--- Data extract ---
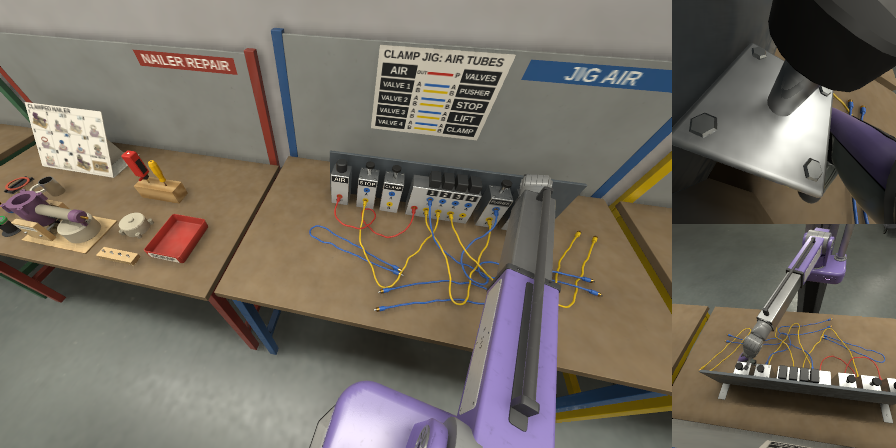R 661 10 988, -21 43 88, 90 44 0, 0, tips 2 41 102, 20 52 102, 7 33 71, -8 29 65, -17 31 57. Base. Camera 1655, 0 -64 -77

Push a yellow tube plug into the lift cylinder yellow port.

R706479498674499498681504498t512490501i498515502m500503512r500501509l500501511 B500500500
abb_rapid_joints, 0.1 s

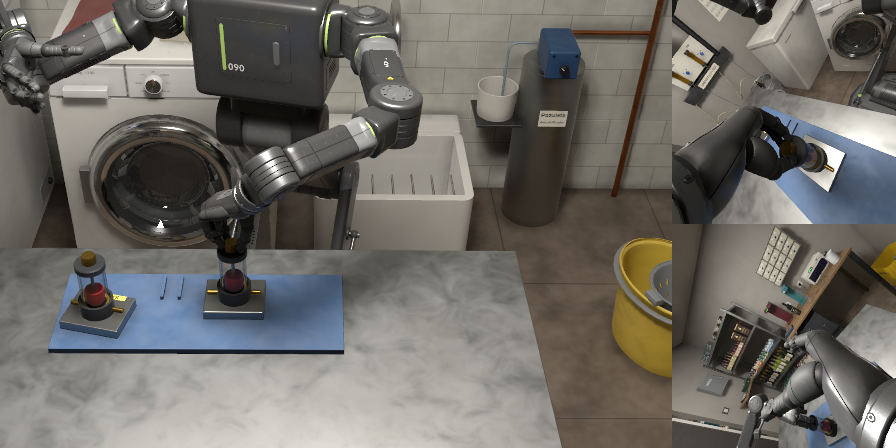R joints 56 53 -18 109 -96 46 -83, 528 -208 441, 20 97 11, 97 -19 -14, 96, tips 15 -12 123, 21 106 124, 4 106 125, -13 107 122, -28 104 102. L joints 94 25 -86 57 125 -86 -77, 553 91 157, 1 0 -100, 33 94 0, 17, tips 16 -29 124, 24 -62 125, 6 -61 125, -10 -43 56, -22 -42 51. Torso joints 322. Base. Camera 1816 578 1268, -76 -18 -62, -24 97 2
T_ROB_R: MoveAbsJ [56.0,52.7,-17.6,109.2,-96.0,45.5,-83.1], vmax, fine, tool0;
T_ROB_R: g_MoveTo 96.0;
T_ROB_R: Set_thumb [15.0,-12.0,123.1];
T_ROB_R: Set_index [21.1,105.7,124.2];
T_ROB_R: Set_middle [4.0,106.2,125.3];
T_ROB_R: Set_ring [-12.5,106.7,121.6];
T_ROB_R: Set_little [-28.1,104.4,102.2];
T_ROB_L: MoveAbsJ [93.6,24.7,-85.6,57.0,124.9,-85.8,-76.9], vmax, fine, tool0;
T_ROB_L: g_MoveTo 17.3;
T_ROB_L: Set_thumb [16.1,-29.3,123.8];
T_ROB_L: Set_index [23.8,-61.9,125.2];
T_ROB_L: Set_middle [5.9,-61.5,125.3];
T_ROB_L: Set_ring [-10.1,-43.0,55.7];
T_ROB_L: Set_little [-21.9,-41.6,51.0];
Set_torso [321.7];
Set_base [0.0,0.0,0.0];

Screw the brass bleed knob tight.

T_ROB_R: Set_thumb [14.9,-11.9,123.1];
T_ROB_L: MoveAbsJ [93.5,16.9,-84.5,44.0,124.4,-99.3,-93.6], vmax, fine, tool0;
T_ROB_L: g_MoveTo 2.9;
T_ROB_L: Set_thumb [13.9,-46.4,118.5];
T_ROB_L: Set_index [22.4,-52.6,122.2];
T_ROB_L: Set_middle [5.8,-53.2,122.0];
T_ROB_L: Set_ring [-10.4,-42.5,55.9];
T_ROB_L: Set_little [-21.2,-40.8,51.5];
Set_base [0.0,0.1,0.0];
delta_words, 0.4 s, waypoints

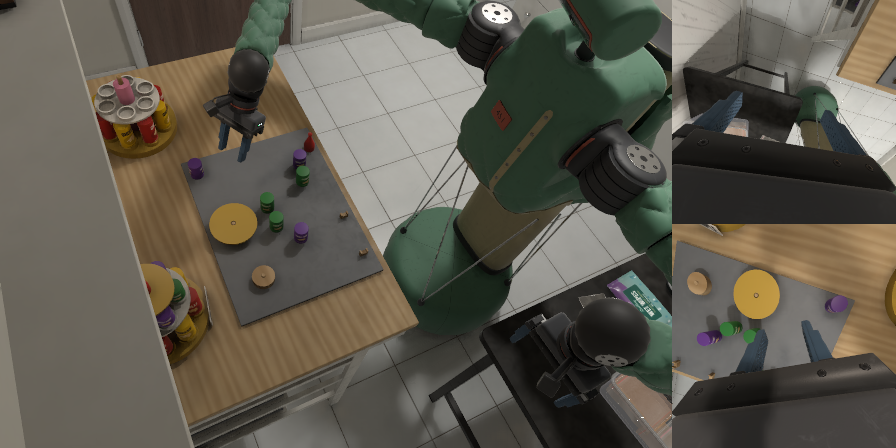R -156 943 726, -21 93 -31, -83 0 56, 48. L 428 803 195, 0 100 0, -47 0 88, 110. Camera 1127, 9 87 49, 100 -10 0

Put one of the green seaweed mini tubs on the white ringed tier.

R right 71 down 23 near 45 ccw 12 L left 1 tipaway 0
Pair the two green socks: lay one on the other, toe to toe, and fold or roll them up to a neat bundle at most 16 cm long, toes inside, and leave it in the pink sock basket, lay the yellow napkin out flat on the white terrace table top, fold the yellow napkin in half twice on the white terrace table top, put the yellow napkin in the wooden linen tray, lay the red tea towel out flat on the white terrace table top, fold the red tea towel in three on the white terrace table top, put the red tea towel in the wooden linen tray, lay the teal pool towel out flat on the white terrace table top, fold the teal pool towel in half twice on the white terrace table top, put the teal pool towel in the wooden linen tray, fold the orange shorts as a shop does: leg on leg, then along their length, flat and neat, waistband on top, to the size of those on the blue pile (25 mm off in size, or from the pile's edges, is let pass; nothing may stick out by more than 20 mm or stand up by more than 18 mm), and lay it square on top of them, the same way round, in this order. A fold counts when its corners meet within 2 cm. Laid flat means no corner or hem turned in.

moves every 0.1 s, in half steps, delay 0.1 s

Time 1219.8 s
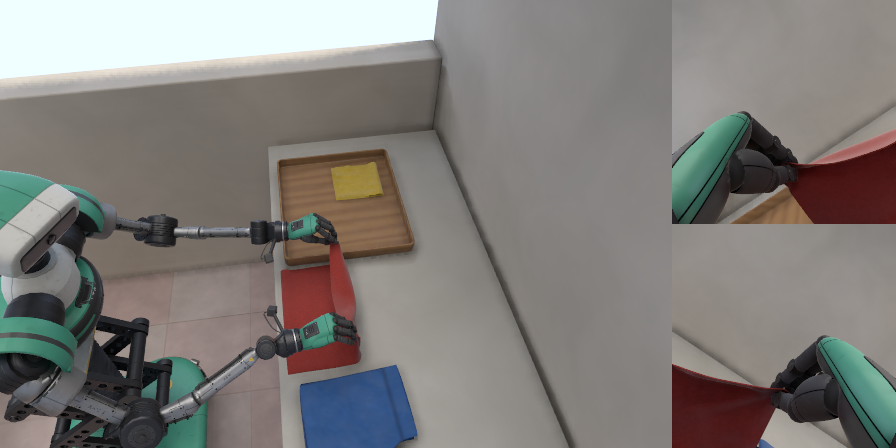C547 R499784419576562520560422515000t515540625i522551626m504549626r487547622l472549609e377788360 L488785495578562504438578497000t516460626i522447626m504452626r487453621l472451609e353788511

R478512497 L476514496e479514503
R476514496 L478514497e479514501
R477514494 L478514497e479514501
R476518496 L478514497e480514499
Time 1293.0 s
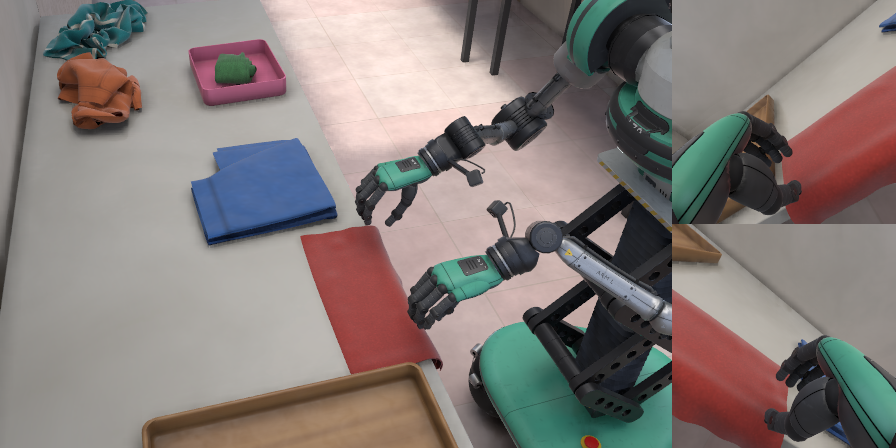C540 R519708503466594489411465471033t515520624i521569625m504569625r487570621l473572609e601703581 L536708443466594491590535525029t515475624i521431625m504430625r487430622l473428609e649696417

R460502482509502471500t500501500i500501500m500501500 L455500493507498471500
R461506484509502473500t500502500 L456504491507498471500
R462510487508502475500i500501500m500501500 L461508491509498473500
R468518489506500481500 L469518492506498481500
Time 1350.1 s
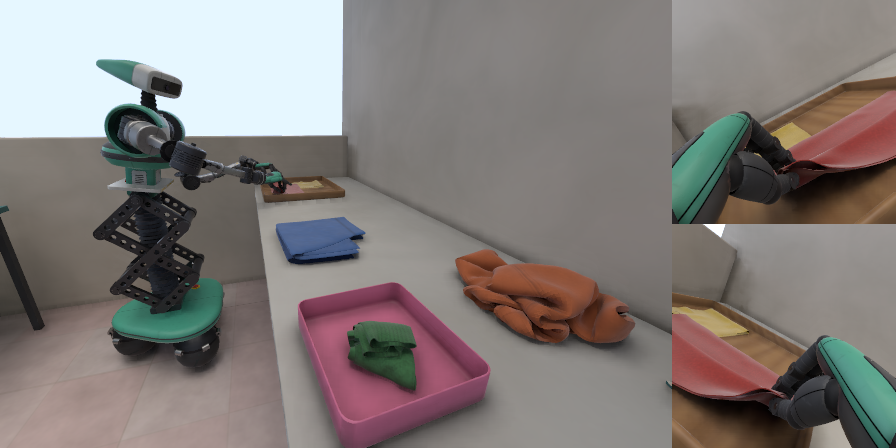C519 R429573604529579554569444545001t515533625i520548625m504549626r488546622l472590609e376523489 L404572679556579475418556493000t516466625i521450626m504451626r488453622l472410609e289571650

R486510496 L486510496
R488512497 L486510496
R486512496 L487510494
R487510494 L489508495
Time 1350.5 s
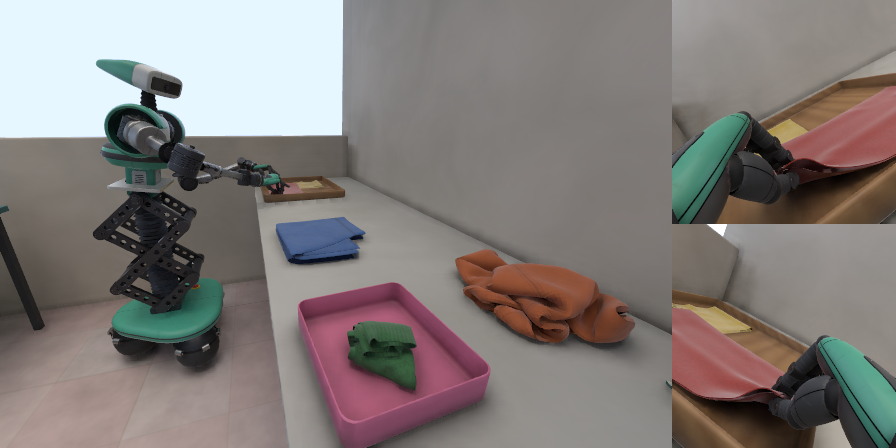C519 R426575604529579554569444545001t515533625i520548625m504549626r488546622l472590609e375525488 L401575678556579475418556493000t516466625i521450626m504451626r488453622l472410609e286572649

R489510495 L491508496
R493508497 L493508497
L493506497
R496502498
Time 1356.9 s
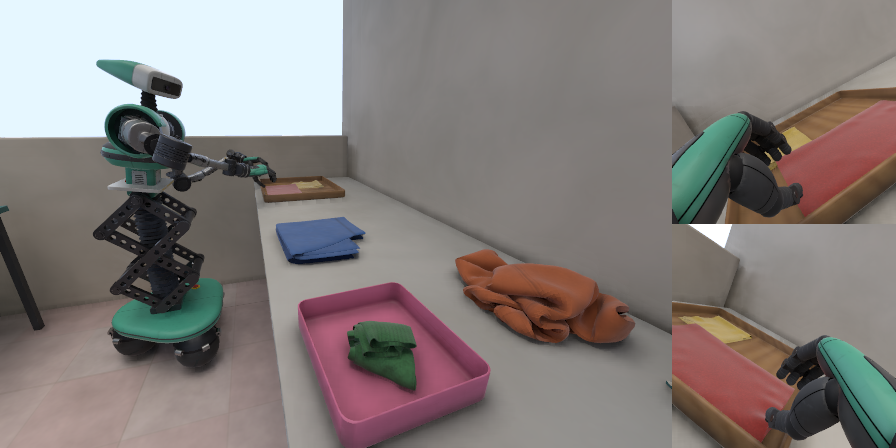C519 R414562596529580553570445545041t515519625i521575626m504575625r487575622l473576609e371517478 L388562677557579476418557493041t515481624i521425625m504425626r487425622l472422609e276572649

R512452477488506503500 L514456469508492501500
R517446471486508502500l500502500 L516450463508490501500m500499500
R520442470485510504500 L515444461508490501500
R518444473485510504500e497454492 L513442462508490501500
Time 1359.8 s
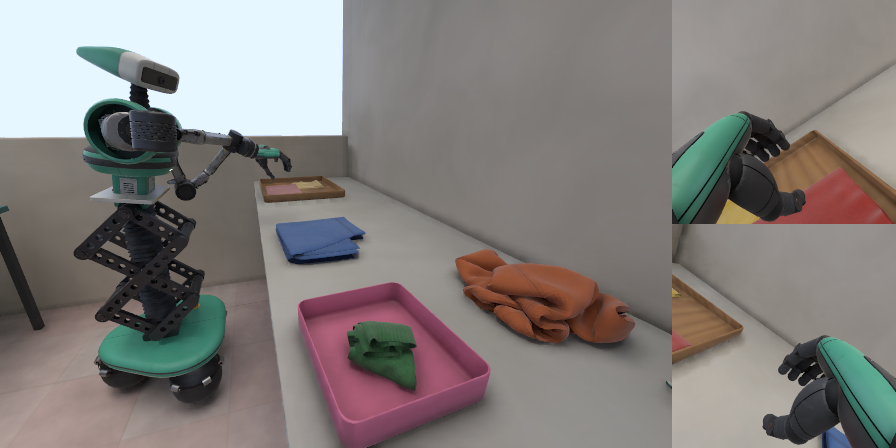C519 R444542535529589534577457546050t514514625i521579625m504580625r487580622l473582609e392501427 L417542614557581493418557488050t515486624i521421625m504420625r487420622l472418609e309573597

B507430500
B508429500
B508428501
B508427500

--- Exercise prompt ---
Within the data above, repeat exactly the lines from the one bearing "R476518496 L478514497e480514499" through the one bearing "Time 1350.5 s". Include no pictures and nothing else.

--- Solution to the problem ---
R476518496 L478514497e480514499
Time 1293.0 s
C540 R519708503466594489411465471033t515520624i521569625m504569625r487570621l473572609e601703581 L536708443466594491590535525029t515475624i521431625m504430625r487430622l473428609e649696417

R460502482509502471500t500501500i500501500m500501500 L455500493507498471500
R461506484509502473500t500502500 L456504491507498471500
R462510487508502475500i500501500m500501500 L461508491509498473500
R468518489506500481500 L469518492506498481500
Time 1350.1 s
C519 R429573604529579554569444545001t515533625i520548625m504549626r488546622l472590609e376523489 L404572679556579475418556493000t516466625i521450626m504451626r488453622l472410609e289571650

R486510496 L486510496
R488512497 L486510496
R486512496 L487510494
R487510494 L489508495
Time 1350.5 s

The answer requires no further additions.